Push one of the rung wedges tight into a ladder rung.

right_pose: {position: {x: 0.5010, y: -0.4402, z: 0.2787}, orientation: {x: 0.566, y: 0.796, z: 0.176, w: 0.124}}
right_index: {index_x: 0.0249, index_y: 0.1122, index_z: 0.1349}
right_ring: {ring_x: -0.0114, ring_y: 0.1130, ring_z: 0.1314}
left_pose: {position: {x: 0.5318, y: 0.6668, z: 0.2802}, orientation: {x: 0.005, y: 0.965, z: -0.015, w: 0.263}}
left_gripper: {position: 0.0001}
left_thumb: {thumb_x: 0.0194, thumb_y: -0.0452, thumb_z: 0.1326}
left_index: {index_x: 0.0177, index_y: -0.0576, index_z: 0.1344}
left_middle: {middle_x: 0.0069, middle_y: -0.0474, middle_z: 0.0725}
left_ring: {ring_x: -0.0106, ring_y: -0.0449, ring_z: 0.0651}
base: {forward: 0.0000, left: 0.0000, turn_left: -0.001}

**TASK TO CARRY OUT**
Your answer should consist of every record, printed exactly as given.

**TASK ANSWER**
Push one of the rung wedges tight into a ladder rung.

right_pose: {position: {x: 0.5010, y: -0.4402, z: 0.2787}, orientation: {x: 0.566, y: 0.796, z: 0.176, w: 0.124}}
right_index: {index_x: 0.0249, index_y: 0.1122, index_z: 0.1349}
right_ring: {ring_x: -0.0114, ring_y: 0.1130, ring_z: 0.1314}
left_pose: {position: {x: 0.5318, y: 0.6668, z: 0.2802}, orientation: {x: 0.005, y: 0.965, z: -0.015, w: 0.263}}
left_gripper: {position: 0.0001}
left_thumb: {thumb_x: 0.0194, thumb_y: -0.0452, thumb_z: 0.1326}
left_index: {index_x: 0.0177, index_y: -0.0576, index_z: 0.1344}
left_middle: {middle_x: 0.0069, middle_y: -0.0474, middle_z: 0.0725}
left_ring: {ring_x: -0.0106, ring_y: -0.0449, ring_z: 0.0651}
base: {forward: 0.0000, left: 0.0000, turn_left: -0.001}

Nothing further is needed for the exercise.